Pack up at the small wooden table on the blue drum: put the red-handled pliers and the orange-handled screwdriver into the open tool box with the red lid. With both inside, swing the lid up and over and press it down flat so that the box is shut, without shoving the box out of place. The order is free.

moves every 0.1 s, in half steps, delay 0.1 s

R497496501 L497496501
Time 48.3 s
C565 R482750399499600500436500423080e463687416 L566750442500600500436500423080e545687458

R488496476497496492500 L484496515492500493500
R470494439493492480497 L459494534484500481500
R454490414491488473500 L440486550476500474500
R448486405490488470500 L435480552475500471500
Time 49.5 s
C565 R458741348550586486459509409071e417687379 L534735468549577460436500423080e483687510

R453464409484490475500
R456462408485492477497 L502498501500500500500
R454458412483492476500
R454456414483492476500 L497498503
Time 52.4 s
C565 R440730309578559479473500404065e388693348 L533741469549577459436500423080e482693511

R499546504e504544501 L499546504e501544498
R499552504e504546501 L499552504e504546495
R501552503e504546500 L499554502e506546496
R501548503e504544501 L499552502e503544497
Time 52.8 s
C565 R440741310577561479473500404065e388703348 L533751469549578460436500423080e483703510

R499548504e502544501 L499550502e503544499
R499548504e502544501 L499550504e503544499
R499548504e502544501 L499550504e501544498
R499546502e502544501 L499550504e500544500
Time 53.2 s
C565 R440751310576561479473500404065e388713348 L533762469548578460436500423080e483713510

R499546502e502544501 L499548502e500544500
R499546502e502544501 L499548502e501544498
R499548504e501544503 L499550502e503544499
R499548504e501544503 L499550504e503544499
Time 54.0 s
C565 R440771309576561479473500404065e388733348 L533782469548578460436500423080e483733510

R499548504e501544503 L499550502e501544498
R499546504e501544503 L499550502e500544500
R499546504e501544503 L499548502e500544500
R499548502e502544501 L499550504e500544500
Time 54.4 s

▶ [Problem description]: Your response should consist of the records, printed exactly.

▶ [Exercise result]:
Pack up at the small wooden table on the blue drum: put the red-handled pliers and the orange-handled screwdriver into the open tool box with the red lid. With both inside, swing the lid up and over and press it down flat so that the box is shut, without shoving the box out of place. The order is free.

moves every 0.1 s, in half steps, delay 0.1 s

R497496501 L497496501
Time 48.3 s
C565 R482750399499600500436500423080e463687416 L566750442500600500436500423080e545687458

R488496476497496492500 L484496515492500493500
R470494439493492480497 L459494534484500481500
R454490414491488473500 L440486550476500474500
R448486405490488470500 L435480552475500471500
Time 49.5 s
C565 R458741348550586486459509409071e417687379 L534735468549577460436500423080e483687510

R453464409484490475500
R456462408485492477497 L502498501500500500500
R454458412483492476500
R454456414483492476500 L497498503
Time 52.4 s
C565 R440730309578559479473500404065e388693348 L533741469549577459436500423080e482693511

R499546504e504544501 L499546504e501544498
R499552504e504546501 L499552504e504546495
R501552503e504546500 L499554502e506546496
R501548503e504544501 L499552502e503544497
Time 52.8 s
C565 R440741310577561479473500404065e388703348 L533751469549578460436500423080e483703510

R499548504e502544501 L499550502e503544499
R499548504e502544501 L499550504e503544499
R499548504e502544501 L499550504e501544498
R499546502e502544501 L499550504e500544500
Time 53.2 s
C565 R440751310576561479473500404065e388713348 L533762469548578460436500423080e483713510

R499546502e502544501 L499548502e500544500
R499546502e502544501 L499548502e501544498
R499548504e501544503 L499550502e503544499
R499548504e501544503 L499550504e503544499
Time 54.0 s
C565 R440771309576561479473500404065e388733348 L533782469548578460436500423080e483733510

R499548504e501544503 L499550502e501544498
R499546504e501544503 L499550502e500544500
R499546504e501544503 L499548502e500544500
R499548502e502544501 L499550504e500544500
Time 54.4 s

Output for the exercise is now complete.